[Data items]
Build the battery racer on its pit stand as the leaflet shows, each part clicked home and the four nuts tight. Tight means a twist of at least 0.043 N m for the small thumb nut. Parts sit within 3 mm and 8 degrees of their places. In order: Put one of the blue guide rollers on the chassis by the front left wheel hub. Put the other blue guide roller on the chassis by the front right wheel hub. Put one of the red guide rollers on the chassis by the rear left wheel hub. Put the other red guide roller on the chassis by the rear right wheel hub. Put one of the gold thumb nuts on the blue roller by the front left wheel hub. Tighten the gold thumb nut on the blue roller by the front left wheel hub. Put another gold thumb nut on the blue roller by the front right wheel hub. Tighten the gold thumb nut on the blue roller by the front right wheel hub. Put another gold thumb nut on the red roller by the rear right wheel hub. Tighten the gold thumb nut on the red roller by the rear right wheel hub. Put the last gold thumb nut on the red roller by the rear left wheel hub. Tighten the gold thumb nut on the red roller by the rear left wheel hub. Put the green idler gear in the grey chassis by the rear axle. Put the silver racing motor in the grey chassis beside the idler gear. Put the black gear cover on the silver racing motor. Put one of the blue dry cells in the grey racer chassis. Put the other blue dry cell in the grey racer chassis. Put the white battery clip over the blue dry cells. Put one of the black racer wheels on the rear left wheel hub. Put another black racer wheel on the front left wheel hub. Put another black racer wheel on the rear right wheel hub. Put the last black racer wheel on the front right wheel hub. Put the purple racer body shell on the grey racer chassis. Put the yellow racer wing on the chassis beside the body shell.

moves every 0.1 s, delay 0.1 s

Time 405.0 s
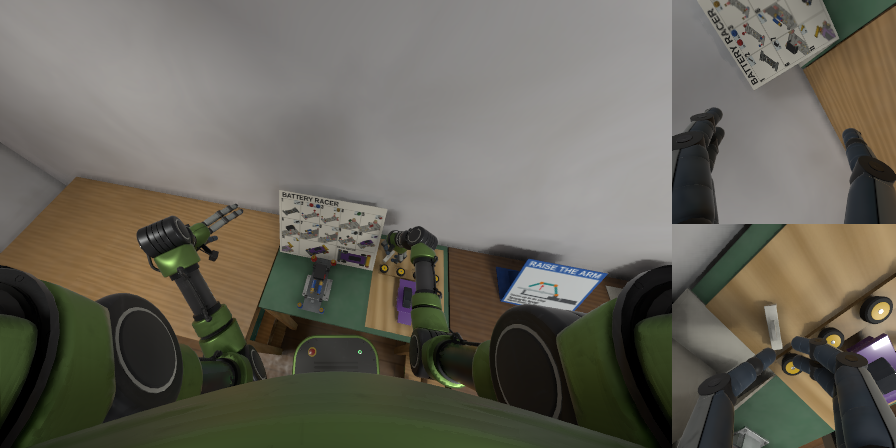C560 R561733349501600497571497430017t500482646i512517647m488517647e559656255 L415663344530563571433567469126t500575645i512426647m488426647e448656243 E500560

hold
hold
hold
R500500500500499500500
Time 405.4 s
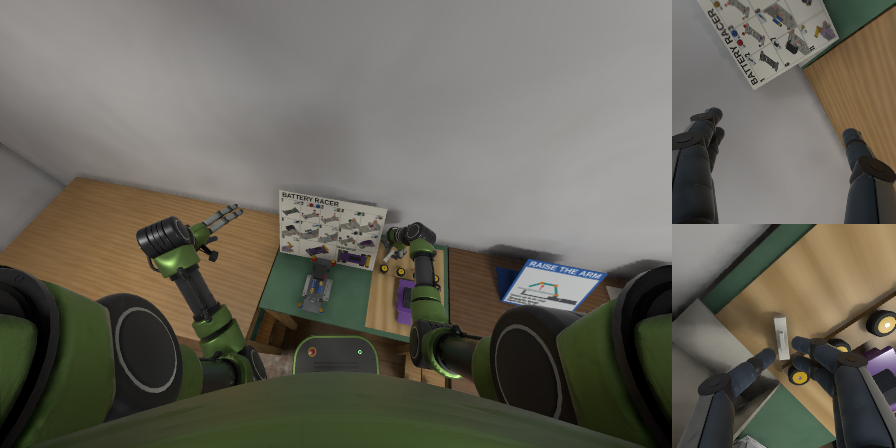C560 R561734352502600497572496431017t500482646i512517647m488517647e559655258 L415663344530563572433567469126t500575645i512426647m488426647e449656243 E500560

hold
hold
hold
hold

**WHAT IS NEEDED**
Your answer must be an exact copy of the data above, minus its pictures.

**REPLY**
Build the battery racer on its pit stand as the leaflet shows, each part clicked home and the four nuts tight. Tight means a twist of at least 0.043 N m for the small thumb nut. Parts sit within 3 mm and 8 degrees of their places. In order: Put one of the blue guide rollers on the chassis by the front left wheel hub. Put the other blue guide roller on the chassis by the front right wheel hub. Put one of the red guide rollers on the chassis by the rear left wheel hub. Put the other red guide roller on the chassis by the rear right wheel hub. Put one of the gold thumb nuts on the blue roller by the front left wheel hub. Tighten the gold thumb nut on the blue roller by the front left wheel hub. Put another gold thumb nut on the blue roller by the front right wheel hub. Tighten the gold thumb nut on the blue roller by the front right wheel hub. Put another gold thumb nut on the red roller by the rear right wheel hub. Tighten the gold thumb nut on the red roller by the rear right wheel hub. Put the last gold thumb nut on the red roller by the rear left wheel hub. Tighten the gold thumb nut on the red roller by the rear left wheel hub. Put the green idler gear in the grey chassis by the rear axle. Put the silver racing motor in the grey chassis beside the idler gear. Put the black gear cover on the silver racing motor. Put one of the blue dry cells in the grey racer chassis. Put the other blue dry cell in the grey racer chassis. Put the white battery clip over the blue dry cells. Put one of the black racer wheels on the rear left wheel hub. Put another black racer wheel on the front left wheel hub. Put another black racer wheel on the rear right wheel hub. Put the last black racer wheel on the front right wheel hub. Put the purple racer body shell on the grey racer chassis. Put the yellow racer wing on the chassis beside the body shell.

moves every 0.1 s, delay 0.1 s

Time 405.0 s
C560 R561733349501600497571497430017t500482646i512517647m488517647e559656255 L415663344530563571433567469126t500575645i512426647m488426647e448656243 E500560

hold
hold
hold
R500500500500499500500
Time 405.4 s
C560 R561734352502600497572496431017t500482646i512517647m488517647e559655258 L415663344530563572433567469126t500575645i512426647m488426647e449656243 E500560

hold
hold
hold
hold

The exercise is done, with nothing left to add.